16.12.2024
Demografischer Wandel und Politik Der Einfluss älterer Generationen

Der Einfluss des demografischen Wandels auf politische Entscheidungen

Die zunehmende Alterung der Bevölkerung und der damit verbundene wachsende Einfluss älterer Generationen auf politische Prozesse stehen im Mittelpunkt der Diskussion um die sogenannte „Herrschaft der Alten“. Rainer Hank beschreibt in der Frankfurter Allgemeinen Sonntagszeitung (F.A.S.) vom 16.12.2024 die Debatte um eine mögliche Einschränkung des Wahlrechts angesichts des steigenden Anteils von Rentnern unter den Wahlberechtigten. Er berichtet von der These, dass ältere Menschen aufgrund ihrer verkürzten Lebenserwartung weniger Interesse am langfristigen Wohl der Gesellschaft und des Planeten hätten. Diese These, so Hank, spiegele die von Hans Blumenberg beschriebene menschliche Kränkung wider, die sich aus dem Konflikt zwischen endlicher Lebenszeit und unendlicher Weltzeit ergibt.

Auch die Literatur greift das Thema auf. Alfred Bekkers dystopischer Roman „Herrschaft der Alten“ (edition zweihorn, 2011) entwirft ein düsteres Bild Deutschlands im Jahr 2100. Wie auf der Webseite des Autors (www.alfredbekker.de) beschrieben, leben Jugendliche in einer von den Bedürfnissen der älteren Generation dominierten Gesellschaft. Schulen sind abgeschafft, Reisefreiheit gibt es erst ab 75. Der Protagonist Benn plant mit seinen Freunden die Flucht aus diesem System.

Der Begriff „Gerontokratie“, abgeleitet vom griechischen „gerōn“ (Greis) und „krátos“ (Herrschaft), bezeichnet die Herrschaft der Alten. Der Wikipedia-Artikel zu Gerontokratie verweist auf historische Beispiele gerontokratischer Strukturen, wie den Ältestenrat in Sparta. Auch die Sowjetunion der 1980er Jahre wurde aufgrund des hohen Alters ihrer politischen Führung als Gerontokratie bezeichnet. In Deutschland wurde die Debatte um die „Rentnerdemokratie“ 2008 durch Roman Herzog angestoßen.

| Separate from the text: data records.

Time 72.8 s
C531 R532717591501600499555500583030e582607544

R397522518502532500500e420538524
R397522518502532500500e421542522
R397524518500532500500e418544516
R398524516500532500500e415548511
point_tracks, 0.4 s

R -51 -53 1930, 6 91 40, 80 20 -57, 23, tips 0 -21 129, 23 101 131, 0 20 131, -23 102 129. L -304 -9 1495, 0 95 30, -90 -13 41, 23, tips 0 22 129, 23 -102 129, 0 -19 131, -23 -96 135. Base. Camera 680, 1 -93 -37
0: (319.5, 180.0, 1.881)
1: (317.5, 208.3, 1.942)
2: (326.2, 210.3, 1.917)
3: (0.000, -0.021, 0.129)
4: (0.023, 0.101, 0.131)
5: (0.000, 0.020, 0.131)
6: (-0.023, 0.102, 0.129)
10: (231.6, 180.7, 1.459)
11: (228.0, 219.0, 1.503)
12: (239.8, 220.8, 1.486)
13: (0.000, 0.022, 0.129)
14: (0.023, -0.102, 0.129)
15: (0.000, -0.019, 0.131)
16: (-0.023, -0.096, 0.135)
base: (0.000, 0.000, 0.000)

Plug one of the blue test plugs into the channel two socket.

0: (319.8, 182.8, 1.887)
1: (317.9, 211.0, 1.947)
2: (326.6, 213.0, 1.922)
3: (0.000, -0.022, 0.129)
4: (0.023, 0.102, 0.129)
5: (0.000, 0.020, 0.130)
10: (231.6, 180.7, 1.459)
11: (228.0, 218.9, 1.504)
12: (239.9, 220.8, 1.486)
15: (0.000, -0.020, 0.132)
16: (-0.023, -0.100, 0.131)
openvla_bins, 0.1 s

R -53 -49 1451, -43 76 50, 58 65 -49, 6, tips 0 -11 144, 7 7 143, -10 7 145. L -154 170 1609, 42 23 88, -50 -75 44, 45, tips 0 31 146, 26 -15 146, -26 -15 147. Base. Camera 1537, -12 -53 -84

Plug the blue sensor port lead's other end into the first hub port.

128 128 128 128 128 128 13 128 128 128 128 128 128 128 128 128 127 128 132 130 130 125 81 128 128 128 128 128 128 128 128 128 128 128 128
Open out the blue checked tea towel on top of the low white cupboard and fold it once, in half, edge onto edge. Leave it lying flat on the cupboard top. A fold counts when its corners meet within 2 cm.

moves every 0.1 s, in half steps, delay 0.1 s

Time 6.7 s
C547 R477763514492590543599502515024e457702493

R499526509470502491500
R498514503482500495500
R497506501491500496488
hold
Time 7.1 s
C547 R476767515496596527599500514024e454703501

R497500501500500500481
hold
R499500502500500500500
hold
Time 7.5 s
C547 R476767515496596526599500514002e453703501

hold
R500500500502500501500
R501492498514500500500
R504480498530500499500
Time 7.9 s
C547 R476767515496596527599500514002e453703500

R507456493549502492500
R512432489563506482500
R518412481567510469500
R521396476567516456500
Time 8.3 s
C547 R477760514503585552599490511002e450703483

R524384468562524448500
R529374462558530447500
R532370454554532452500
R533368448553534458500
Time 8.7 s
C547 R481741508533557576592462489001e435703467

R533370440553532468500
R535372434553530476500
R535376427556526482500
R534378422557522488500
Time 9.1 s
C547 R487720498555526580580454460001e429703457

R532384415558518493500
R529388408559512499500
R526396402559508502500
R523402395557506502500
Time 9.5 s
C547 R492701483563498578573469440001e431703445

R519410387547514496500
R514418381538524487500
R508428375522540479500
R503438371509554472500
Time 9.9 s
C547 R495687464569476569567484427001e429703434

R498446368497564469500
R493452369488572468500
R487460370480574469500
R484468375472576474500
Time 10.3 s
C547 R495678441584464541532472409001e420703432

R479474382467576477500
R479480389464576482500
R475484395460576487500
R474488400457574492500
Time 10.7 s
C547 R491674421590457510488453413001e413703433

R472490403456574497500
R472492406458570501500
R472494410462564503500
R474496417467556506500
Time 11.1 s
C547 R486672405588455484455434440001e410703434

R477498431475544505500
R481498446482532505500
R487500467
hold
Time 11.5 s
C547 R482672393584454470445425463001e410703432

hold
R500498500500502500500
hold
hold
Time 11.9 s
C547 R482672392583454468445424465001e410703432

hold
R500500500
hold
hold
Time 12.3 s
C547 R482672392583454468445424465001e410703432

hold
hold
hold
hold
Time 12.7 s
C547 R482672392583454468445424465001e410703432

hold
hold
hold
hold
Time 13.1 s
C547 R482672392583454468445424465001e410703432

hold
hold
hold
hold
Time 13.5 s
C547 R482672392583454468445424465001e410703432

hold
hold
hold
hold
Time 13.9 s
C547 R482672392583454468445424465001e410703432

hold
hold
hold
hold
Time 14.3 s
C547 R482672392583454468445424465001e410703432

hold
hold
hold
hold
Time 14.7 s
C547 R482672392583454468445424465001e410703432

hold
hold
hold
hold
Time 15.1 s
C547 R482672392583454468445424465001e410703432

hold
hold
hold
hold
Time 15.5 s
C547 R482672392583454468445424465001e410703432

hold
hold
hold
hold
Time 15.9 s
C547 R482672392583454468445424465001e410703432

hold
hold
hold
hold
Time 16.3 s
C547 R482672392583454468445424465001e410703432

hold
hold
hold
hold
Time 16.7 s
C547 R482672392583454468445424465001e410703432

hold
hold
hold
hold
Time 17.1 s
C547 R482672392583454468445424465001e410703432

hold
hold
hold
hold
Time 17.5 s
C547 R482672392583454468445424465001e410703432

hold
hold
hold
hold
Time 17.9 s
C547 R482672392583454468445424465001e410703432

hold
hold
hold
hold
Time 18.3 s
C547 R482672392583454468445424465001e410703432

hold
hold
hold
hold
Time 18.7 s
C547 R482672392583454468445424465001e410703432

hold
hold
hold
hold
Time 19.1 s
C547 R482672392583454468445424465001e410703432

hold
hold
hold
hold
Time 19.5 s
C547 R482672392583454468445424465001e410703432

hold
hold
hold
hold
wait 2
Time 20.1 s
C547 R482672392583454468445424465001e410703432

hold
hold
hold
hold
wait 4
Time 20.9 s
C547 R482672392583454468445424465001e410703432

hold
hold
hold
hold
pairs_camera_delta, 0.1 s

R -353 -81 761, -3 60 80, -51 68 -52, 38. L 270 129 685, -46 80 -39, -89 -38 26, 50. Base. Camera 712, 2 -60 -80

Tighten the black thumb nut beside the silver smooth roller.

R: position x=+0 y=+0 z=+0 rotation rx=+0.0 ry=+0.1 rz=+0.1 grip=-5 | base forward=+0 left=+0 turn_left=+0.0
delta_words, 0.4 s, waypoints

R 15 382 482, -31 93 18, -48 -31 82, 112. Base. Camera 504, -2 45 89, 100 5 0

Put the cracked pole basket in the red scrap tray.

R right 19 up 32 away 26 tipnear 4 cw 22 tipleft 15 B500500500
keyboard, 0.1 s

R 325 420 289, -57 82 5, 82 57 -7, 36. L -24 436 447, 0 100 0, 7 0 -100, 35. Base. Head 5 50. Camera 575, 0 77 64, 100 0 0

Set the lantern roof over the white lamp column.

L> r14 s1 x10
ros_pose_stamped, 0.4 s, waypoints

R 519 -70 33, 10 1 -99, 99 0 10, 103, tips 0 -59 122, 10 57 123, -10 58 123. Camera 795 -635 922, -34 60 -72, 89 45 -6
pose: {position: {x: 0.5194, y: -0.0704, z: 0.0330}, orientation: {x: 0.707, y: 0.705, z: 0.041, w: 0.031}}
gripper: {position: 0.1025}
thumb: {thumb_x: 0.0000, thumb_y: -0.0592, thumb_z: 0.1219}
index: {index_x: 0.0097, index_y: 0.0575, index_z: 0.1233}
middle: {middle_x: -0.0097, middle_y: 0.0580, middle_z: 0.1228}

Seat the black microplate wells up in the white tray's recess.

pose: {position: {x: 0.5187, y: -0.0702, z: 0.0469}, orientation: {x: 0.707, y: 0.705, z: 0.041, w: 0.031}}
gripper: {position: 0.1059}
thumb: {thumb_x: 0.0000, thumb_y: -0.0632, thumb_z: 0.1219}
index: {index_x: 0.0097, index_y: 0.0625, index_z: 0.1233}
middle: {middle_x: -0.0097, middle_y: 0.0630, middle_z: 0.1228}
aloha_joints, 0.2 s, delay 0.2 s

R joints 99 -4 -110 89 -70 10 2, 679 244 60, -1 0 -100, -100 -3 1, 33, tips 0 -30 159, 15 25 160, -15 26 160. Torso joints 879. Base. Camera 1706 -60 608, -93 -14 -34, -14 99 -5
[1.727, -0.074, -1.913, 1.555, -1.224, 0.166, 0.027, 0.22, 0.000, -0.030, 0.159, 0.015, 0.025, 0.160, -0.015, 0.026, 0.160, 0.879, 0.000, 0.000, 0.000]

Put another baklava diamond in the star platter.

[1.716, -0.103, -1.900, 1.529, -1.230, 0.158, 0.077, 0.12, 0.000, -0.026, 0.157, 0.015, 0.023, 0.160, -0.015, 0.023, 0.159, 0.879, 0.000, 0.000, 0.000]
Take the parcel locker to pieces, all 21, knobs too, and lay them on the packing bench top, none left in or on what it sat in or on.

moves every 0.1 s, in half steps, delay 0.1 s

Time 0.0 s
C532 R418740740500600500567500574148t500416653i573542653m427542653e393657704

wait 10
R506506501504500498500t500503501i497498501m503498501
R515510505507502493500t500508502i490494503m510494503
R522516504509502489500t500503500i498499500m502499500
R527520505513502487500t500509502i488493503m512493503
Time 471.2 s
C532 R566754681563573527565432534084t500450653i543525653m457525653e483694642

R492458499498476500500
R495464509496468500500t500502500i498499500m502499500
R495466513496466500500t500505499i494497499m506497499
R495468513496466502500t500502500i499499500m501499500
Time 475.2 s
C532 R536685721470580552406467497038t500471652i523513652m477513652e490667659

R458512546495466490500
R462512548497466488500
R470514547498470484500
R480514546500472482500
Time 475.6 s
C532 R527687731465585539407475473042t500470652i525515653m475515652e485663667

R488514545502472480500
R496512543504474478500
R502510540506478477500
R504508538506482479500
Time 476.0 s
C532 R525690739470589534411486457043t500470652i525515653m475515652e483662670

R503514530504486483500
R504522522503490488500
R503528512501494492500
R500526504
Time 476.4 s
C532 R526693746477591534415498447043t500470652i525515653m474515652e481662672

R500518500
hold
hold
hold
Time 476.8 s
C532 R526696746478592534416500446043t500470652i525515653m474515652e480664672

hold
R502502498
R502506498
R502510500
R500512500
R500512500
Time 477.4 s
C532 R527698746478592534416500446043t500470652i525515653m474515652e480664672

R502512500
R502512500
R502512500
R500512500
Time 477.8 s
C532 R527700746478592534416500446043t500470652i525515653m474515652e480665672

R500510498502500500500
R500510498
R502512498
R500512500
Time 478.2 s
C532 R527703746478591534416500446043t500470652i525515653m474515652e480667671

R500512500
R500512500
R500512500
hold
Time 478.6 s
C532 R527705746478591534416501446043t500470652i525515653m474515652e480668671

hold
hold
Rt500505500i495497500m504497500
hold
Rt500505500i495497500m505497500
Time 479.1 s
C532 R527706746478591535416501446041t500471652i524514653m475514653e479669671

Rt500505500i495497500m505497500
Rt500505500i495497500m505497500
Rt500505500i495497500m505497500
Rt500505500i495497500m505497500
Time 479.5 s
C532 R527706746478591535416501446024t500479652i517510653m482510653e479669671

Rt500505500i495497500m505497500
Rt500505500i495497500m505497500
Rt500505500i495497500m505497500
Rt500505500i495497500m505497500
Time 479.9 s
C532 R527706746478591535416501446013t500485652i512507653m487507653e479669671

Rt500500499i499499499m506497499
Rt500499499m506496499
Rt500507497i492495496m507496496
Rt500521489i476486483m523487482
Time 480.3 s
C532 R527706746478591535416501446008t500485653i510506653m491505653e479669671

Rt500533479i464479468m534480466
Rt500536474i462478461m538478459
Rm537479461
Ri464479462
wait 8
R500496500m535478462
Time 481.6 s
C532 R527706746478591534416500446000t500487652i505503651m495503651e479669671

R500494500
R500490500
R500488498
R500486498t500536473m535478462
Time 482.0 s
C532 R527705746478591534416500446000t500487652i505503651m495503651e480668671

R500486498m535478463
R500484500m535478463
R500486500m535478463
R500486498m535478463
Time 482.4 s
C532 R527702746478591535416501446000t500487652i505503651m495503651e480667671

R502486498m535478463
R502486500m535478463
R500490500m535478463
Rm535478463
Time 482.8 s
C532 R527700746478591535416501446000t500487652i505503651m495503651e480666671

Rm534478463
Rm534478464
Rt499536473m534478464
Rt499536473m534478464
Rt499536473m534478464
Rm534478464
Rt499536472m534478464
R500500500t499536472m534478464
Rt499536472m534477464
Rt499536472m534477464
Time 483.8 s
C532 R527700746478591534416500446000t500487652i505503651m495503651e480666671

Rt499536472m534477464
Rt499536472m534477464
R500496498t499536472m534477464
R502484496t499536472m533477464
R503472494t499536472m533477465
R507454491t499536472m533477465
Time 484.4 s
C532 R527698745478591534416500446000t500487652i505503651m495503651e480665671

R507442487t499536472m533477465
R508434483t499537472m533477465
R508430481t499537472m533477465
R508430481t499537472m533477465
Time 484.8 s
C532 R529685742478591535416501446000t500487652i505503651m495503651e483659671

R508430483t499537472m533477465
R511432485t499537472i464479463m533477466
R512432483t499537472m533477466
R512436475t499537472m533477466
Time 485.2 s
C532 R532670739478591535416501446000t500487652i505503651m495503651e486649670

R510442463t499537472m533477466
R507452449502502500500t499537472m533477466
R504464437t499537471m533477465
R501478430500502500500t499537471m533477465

Die „Elderly Power Hypothesis“ besagt, dass die ältere Bevölkerung ihre wachsende Wählermacht nutzt, um politische Entscheidungen zu ihren Gunsten zu beeinflussen. Studien, wie die von Bonoli und Häußermann (2010) in der Schweiz, legen nahe, dass ältere Wählergruppen beispielsweise Investitionen in Bildung eher ablehnen. Emanuel Richter argumentiert in seinem Buch „Seniorendemokratie“ (Suhrkamp, 2020), dass die Belange der Senioren zunehmend in den Fokus der politischen Gestaltung rücken.

Die Diskussion über eine mögliche Wahlrechtsreform wird kontrovers geführt. Während CDU und AfD das Wahlrecht ab 18 Jahren befürworten, sprechen sich andere Parteien wie Grüne, Linke, SPD und FDP für eine Senkung des Wahlalters auf 16 Jahre aus. Auch die Stiftung für die Rechte zukünftiger Generationen fordert ein Wahlrecht ohne Altersbegrenzung. Kritiker der Debatte, wie die Soziologin Silke van Dyk, wenden ein, dass die Diskussion um die Gerontokratie von den sozialen Ungleichheiten innerhalb der Generationen ablenke.

Auch die Struktur der katholischen Kirche wird häufig als gerontokratisch beschrieben. Der Rücktritt von Papst Benedikt XVI. im Jahr 2013 und die Wahl seines Nachfolgers Franziskus haben diese Debatte neu entfacht.

Quellen:

  • Hank, Rainer: Die Herrschaft der Alten. Frankfurter Allgemeine Sonntagszeitung, 16.12.2024.
  • Bekker, Alfred: Herrschaft der Alten. edition zweihorn, 2011. (Informationen von der Webseite des Autors: www.alfredbekker.de)
  • Wikipedia: Gerontokratie. (https://de.wikipedia.org/wiki/Gerontokratie)
  • Richter, Emanuel: Seniorendemokratie: Die Überalterung der Gesellschaft und ihre Folgen für die Politik. Suhrkamp, 2020.